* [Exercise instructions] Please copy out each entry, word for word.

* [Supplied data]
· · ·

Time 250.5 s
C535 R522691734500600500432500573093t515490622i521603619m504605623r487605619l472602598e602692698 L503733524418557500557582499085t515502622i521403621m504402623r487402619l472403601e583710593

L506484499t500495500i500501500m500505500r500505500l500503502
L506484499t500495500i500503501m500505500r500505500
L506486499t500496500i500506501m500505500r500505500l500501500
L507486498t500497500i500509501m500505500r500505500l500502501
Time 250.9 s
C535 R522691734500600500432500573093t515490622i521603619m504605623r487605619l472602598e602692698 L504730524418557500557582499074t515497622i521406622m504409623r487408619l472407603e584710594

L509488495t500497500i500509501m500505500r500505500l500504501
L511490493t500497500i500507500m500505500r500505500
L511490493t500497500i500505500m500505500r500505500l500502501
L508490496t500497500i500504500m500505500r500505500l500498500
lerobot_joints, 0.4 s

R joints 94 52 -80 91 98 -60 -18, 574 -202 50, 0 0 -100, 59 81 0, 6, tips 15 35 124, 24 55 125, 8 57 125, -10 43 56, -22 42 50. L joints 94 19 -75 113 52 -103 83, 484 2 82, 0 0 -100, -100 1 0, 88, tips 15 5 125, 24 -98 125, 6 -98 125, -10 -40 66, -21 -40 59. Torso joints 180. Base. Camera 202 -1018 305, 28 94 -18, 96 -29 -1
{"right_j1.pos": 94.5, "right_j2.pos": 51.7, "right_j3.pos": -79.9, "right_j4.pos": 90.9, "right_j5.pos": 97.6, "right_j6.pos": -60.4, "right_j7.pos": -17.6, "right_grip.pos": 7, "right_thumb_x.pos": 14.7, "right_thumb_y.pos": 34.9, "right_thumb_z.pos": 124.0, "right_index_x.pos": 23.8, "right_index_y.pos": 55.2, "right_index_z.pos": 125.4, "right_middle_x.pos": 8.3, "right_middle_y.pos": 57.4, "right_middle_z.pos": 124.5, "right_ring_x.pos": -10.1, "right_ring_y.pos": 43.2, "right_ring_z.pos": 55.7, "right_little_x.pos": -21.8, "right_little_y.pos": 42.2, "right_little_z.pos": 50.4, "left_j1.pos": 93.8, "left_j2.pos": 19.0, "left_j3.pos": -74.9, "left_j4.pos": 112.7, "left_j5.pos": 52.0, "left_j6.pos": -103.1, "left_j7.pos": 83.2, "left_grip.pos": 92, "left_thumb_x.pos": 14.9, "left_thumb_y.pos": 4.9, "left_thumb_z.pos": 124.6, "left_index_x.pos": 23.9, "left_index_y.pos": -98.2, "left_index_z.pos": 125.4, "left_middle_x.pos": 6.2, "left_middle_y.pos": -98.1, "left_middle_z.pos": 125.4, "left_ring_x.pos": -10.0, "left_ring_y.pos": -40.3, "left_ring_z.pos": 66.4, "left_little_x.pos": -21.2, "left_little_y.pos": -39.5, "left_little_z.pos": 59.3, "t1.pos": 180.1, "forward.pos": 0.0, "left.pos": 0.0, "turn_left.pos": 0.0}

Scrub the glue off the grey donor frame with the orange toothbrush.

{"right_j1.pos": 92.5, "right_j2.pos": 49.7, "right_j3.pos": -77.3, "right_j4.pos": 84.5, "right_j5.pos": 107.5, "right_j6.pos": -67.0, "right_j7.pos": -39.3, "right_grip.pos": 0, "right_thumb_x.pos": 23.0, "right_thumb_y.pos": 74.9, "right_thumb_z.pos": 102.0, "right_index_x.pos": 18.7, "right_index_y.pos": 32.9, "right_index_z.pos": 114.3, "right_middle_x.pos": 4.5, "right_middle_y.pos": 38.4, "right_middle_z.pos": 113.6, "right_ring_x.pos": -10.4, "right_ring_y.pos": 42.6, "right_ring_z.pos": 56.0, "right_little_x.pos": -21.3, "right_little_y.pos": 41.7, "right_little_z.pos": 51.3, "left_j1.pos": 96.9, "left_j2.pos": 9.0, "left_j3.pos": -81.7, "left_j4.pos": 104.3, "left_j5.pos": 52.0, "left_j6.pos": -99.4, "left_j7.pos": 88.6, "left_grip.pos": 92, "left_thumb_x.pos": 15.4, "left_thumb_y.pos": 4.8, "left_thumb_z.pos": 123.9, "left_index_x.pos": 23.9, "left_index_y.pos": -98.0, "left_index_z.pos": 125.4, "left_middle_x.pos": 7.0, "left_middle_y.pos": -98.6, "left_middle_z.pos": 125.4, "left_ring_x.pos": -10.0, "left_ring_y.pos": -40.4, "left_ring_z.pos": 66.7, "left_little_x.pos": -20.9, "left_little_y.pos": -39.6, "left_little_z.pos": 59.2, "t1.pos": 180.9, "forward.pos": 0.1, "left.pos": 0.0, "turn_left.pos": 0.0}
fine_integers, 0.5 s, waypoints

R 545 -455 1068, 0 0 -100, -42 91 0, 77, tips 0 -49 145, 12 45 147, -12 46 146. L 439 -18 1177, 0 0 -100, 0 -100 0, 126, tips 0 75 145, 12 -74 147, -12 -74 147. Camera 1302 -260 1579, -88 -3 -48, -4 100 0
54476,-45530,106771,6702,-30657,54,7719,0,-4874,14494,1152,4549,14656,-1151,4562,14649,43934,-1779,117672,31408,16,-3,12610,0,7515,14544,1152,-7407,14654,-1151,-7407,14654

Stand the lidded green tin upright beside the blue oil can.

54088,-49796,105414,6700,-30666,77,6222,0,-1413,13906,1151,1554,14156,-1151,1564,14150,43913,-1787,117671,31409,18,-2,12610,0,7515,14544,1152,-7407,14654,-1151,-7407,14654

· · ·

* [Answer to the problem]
Time 250.5 s
C535 R522691734500600500432500573093t515490622i521603619m504605623r487605619l472602598e602692698 L503733524418557500557582499085t515502622i521403621m504402623r487402619l472403601e583710593

L506484499t500495500i500501500m500505500r500505500l500503502
L506484499t500495500i500503501m500505500r500505500
L506486499t500496500i500506501m500505500r500505500l500501500
L507486498t500497500i500509501m500505500r500505500l500502501
Time 250.9 s
C535 R522691734500600500432500573093t515490622i521603619m504605623r487605619l472602598e602692698 L504730524418557500557582499074t515497622i521406622m504409623r487408619l472407603e584710594

L509488495t500497500i500509501m500505500r500505500l500504501
L511490493t500497500i500507500m500505500r500505500
L511490493t500497500i500505500m500505500r500505500l500502501
L508490496t500497500i500504500m500505500r500505500l500498500
lerobot_joints, 0.4 s

R joints 94 52 -80 91 98 -60 -18, 574 -202 50, 0 0 -100, 59 81 0, 6, tips 15 35 124, 24 55 125, 8 57 125, -10 43 56, -22 42 50. L joints 94 19 -75 113 52 -103 83, 484 2 82, 0 0 -100, -100 1 0, 88, tips 15 5 125, 24 -98 125, 6 -98 125, -10 -40 66, -21 -40 59. Torso joints 180. Base. Camera 202 -1018 305, 28 94 -18, 96 -29 -1
{"right_j1.pos": 94.5, "right_j2.pos": 51.7, "right_j3.pos": -79.9, "right_j4.pos": 90.9, "right_j5.pos": 97.6, "right_j6.pos": -60.4, "right_j7.pos": -17.6, "right_grip.pos": 7, "right_thumb_x.pos": 14.7, "right_thumb_y.pos": 34.9, "right_thumb_z.pos": 124.0, "right_index_x.pos": 23.8, "right_index_y.pos": 55.2, "right_index_z.pos": 125.4, "right_middle_x.pos": 8.3, "right_middle_y.pos": 57.4, "right_middle_z.pos": 124.5, "right_ring_x.pos": -10.1, "right_ring_y.pos": 43.2, "right_ring_z.pos": 55.7, "right_little_x.pos": -21.8, "right_little_y.pos": 42.2, "right_little_z.pos": 50.4, "left_j1.pos": 93.8, "left_j2.pos": 19.0, "left_j3.pos": -74.9, "left_j4.pos": 112.7, "left_j5.pos": 52.0, "left_j6.pos": -103.1, "left_j7.pos": 83.2, "left_grip.pos": 92, "left_thumb_x.pos": 14.9, "left_thumb_y.pos": 4.9, "left_thumb_z.pos": 124.6, "left_index_x.pos": 23.9, "left_index_y.pos": -98.2, "left_index_z.pos": 125.4, "left_middle_x.pos": 6.2, "left_middle_y.pos": -98.1, "left_middle_z.pos": 125.4, "left_ring_x.pos": -10.0, "left_ring_y.pos": -40.3, "left_ring_z.pos": 66.4, "left_little_x.pos": -21.2, "left_little_y.pos": -39.5, "left_little_z.pos": 59.3, "t1.pos": 180.1, "forward.pos": 0.0, "left.pos": 0.0, "turn_left.pos": 0.0}

Scrub the glue off the grey donor frame with the orange toothbrush.

{"right_j1.pos": 92.5, "right_j2.pos": 49.7, "right_j3.pos": -77.3, "right_j4.pos": 84.5, "right_j5.pos": 107.5, "right_j6.pos": -67.0, "right_j7.pos": -39.3, "right_grip.pos": 0, "right_thumb_x.pos": 23.0, "right_thumb_y.pos": 74.9, "right_thumb_z.pos": 102.0, "right_index_x.pos": 18.7, "right_index_y.pos": 32.9, "right_index_z.pos": 114.3, "right_middle_x.pos": 4.5, "right_middle_y.pos": 38.4, "right_middle_z.pos": 113.6, "right_ring_x.pos": -10.4, "right_ring_y.pos": 42.6, "right_ring_z.pos": 56.0, "right_little_x.pos": -21.3, "right_little_y.pos": 41.7, "right_little_z.pos": 51.3, "left_j1.pos": 96.9, "left_j2.pos": 9.0, "left_j3.pos": -81.7, "left_j4.pos": 104.3, "left_j5.pos": 52.0, "left_j6.pos": -99.4, "left_j7.pos": 88.6, "left_grip.pos": 92, "left_thumb_x.pos": 15.4, "left_thumb_y.pos": 4.8, "left_thumb_z.pos": 123.9, "left_index_x.pos": 23.9, "left_index_y.pos": -98.0, "left_index_z.pos": 125.4, "left_middle_x.pos": 7.0, "left_middle_y.pos": -98.6, "left_middle_z.pos": 125.4, "left_ring_x.pos": -10.0, "left_ring_y.pos": -40.4, "left_ring_z.pos": 66.7, "left_little_x.pos": -20.9, "left_little_y.pos": -39.6, "left_little_z.pos": 59.2, "t1.pos": 180.9, "forward.pos": 0.1, "left.pos": 0.0, "turn_left.pos": 0.0}
fine_integers, 0.5 s, waypoints

R 545 -455 1068, 0 0 -100, -42 91 0, 77, tips 0 -49 145, 12 45 147, -12 46 146. L 439 -18 1177, 0 0 -100, 0 -100 0, 126, tips 0 75 145, 12 -74 147, -12 -74 147. Camera 1302 -260 1579, -88 -3 -48, -4 100 0
54476,-45530,106771,6702,-30657,54,7719,0,-4874,14494,1152,4549,14656,-1151,4562,14649,43934,-1779,117672,31408,16,-3,12610,0,7515,14544,1152,-7407,14654,-1151,-7407,14654

Stand the lidded green tin upright beside the blue oil can.

54088,-49796,105414,6700,-30666,77,6222,0,-1413,13906,1151,1554,14156,-1151,1564,14150,43913,-1787,117671,31409,18,-2,12610,0,7515,14544,1152,-7407,14654,-1151,-7407,14654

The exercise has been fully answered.